Submitting a Pull Request (PR)

  1. Rebase Your Branch: Before opening a PR, rebase your feature branch onto the latest commit of its base branch to integrate upstream changes. This keeps the history linear.

    git fetch origin
    git rebase origin/minor
  2. Tidy Your Commit History: Use an interactive rebase to squash or reorganize your commits. This is a critical step to ensure each commit is atomic and meaningful before it is merged.

    git rebase -i origin/minor
    # Follow the interactive prompts to reorder, squash, or fixup commits
  3. Push and Open the PR: Once your history is clean, force-push your changes on your fork and open a PR against the same base branch you used locally.

    git push --force-with-lease
  4. Complete the PR Description: In the PR description, please state the purpose of your changes and their SemVer impact. If it's a major change, include any necessary migration notes for users.

  5. Sign the CLA: Once submitted, a Contributor License Agreement (CLA) will be presented to you. You must sign it in order for your PR to be reviewed.

  6. Code Review: Your PR needs code review approval by at least one maintainer before it can be merged.

  7. Update your PR: Please address any requested changes and update your branch history as needed.

Releasing and master

Releases are handled by maintainers. The appropriate base branches are merged into master (in a controlled order), and the releases are tagged with vX.Y.Z on master.

Hotfixes, Backports, and Good Practices

This section contains important information for maintainers and advanced contributors.

  • Urgent fixes should be applied to the fixes branch.

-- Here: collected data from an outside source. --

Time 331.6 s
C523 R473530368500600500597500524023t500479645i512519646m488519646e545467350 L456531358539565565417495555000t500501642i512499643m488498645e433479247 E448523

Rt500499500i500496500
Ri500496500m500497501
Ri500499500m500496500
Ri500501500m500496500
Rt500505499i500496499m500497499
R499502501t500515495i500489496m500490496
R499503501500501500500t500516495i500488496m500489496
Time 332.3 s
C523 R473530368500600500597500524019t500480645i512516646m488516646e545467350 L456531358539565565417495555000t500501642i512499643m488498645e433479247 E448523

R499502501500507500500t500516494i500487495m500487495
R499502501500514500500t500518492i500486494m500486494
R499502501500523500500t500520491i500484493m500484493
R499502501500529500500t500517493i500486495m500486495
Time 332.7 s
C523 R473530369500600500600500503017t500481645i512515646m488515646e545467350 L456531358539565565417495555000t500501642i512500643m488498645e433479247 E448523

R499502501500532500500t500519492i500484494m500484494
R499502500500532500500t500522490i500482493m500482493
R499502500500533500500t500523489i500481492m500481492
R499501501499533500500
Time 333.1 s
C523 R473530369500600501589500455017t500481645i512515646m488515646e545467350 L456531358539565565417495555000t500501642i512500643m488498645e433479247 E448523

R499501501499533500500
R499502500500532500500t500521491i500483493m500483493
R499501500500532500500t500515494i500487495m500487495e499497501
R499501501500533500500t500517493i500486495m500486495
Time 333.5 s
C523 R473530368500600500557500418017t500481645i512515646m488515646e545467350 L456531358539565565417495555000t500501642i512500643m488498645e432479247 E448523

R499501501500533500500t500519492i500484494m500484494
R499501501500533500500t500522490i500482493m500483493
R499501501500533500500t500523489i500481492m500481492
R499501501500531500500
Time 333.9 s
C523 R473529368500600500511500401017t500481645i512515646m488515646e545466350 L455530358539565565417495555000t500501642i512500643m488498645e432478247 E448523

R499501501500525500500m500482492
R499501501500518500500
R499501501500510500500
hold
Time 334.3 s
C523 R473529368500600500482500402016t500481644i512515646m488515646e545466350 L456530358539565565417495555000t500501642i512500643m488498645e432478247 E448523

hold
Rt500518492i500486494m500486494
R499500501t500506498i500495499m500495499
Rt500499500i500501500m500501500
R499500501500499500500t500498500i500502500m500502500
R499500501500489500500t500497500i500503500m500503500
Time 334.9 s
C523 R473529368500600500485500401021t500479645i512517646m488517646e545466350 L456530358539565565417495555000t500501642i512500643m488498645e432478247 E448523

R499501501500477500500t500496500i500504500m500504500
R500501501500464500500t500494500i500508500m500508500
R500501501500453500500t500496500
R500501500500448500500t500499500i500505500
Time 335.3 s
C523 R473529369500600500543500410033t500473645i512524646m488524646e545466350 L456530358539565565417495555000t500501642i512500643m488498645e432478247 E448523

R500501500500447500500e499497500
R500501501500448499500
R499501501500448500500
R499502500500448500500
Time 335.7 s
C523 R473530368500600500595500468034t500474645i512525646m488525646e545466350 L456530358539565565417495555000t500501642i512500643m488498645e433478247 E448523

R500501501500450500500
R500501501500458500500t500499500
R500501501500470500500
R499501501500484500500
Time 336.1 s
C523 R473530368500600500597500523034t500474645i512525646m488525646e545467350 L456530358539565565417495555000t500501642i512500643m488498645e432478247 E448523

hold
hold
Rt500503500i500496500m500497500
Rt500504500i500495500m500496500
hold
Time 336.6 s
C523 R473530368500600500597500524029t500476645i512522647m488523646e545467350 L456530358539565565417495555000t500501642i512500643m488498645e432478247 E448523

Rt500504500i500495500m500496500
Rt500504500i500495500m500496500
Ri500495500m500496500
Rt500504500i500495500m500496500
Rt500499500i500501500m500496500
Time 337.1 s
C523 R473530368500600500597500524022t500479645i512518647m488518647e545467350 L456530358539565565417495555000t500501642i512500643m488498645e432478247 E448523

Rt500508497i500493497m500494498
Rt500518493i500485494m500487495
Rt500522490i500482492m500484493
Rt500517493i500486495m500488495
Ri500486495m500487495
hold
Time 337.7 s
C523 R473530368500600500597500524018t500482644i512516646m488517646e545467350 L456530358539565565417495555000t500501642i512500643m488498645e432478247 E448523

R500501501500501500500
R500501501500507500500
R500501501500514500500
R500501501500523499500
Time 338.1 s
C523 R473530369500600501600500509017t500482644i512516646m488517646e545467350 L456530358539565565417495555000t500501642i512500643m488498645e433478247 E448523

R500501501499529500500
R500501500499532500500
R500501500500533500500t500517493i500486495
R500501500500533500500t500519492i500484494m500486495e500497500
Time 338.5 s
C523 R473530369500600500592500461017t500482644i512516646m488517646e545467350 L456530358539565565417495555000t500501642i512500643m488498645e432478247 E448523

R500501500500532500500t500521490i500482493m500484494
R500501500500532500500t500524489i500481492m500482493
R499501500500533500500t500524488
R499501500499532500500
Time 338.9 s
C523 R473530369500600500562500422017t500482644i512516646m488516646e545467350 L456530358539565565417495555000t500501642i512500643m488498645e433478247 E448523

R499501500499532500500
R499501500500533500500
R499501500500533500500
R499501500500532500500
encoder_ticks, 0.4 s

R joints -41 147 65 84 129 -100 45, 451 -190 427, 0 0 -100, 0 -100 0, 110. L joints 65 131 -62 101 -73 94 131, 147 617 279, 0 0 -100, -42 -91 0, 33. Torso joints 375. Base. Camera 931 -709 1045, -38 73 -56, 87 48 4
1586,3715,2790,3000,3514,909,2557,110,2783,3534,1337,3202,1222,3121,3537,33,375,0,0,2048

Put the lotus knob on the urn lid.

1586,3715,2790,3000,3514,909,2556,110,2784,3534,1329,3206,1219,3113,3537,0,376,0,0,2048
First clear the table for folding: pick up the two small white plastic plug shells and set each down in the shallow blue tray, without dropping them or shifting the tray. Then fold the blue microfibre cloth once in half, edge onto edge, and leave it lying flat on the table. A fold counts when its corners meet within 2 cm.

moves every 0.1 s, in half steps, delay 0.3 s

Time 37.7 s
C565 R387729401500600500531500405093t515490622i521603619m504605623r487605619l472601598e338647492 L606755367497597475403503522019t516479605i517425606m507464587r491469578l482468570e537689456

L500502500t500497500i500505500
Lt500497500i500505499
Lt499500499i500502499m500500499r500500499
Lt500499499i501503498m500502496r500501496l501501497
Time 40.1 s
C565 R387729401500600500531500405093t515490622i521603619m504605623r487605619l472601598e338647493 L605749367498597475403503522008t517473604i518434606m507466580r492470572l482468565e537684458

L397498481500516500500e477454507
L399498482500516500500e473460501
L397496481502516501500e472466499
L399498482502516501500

These changes can then be cherry-picked or re-applied to the minor and major branches as needed.
  • Keep branches small and focused to reduce merge conflicts.
  • Use feature flags for long-lived or partially complete features.
  • Protect base branches with branch protection rules to enforce passing CI checks and at least one code review.

Support

If you're unsure which base branch to use, or if you have any questions about the workflow, please don't hesitate to open an issue or ask the maintainers on our Discord server.